From these data:
SELECT DISTINCT bank_trans.NAME, bank_trans.ID, bank_trans.BVN
FROM bank_trans
WHERE bank_trans.BVN NOT IN (SELECT DISTINCT taxpayers.bvn
FROM taxpayers)
The query above should display just 3(unique) users but it displays all 14 records, thanks.

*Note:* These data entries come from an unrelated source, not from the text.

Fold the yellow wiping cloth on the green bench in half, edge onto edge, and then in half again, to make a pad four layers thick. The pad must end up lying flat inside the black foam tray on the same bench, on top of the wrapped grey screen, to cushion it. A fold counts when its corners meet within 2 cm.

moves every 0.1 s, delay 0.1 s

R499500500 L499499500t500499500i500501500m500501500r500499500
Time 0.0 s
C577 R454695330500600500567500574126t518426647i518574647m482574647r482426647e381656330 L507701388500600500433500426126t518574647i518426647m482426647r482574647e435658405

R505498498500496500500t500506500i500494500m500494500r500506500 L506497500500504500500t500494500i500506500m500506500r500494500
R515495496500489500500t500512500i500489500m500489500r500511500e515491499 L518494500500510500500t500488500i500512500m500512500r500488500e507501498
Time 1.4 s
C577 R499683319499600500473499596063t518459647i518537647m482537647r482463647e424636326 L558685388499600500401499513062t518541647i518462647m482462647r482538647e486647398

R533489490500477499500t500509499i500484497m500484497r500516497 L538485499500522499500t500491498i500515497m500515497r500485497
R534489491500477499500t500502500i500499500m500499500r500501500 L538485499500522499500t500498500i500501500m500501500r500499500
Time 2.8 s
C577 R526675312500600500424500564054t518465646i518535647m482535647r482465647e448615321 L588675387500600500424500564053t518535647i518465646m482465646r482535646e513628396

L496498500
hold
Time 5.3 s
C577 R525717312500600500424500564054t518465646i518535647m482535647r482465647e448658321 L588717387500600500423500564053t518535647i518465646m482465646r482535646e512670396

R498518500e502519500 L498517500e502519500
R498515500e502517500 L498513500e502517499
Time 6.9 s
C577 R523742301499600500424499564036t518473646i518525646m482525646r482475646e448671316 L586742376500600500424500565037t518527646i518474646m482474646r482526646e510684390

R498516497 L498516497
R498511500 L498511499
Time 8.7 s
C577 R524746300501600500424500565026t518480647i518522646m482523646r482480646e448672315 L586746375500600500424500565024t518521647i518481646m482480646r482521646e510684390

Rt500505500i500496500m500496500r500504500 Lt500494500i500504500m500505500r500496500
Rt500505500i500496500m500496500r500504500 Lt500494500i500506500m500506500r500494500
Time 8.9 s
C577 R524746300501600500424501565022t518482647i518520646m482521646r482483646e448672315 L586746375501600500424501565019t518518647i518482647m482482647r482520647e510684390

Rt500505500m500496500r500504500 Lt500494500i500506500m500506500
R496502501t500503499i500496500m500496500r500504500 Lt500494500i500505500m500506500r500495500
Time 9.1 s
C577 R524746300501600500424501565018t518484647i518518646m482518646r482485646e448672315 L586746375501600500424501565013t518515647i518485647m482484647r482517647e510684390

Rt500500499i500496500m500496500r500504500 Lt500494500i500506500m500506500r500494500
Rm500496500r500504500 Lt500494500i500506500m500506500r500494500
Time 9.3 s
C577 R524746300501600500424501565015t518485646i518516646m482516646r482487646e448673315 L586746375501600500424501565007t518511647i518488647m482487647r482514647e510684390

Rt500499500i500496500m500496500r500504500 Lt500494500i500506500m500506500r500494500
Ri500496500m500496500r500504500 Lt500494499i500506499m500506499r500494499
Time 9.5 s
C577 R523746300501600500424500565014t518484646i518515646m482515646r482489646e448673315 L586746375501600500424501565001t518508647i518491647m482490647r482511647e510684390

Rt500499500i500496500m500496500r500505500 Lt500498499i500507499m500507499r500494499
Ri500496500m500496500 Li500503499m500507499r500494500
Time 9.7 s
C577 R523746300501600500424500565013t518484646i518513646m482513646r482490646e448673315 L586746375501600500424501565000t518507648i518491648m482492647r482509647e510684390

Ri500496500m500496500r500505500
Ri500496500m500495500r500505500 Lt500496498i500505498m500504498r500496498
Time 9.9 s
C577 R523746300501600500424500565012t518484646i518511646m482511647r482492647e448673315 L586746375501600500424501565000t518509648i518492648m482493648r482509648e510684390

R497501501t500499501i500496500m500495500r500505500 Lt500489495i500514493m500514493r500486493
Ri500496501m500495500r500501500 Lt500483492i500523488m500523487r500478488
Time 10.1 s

SELECT COUNT(DISTINCT bank_trans.BVN) AS "full_count"
FROM bank_trans
WHERE bank_trans.BVN NOT IN (SELECT DISTINCT taxpayers.bvn
FROM taxpayers)
the above code works for count displays 3
CodePudding user response:
This is a job for GROUP BY
, I believe.
SELECT bank_trans.BVN, bank_trans.NAME,
COUNT(*) number_of_transactions_from_unknown_taxpayers
FROM bank_trans
WHERE bank_trans.BVN NOT IN (SELECT DISTINCT taxpayers.bvn
FROM taxpayers)
GROUP BY bank_trans.BVN, bank_trans.NAME
By the way, SELECT DISTINCT is the same as
SELECT col1, col2, col3
FROM tbl
GROUP BY col1, col2, col3
It works on all the columns mentioned in the SELECT DISTINCT, not just the first one.
CodePudding user response:
The BVN is probably the Nigerian Bank Verification Number. Every customer is identified by this unique ID.
You select from a transaction table. It s natural that we can find a BVN in there multiple times. The name would usually always be the same for one BVN, unless it changes by marrigae, say from Mary Smith to Mary Miller.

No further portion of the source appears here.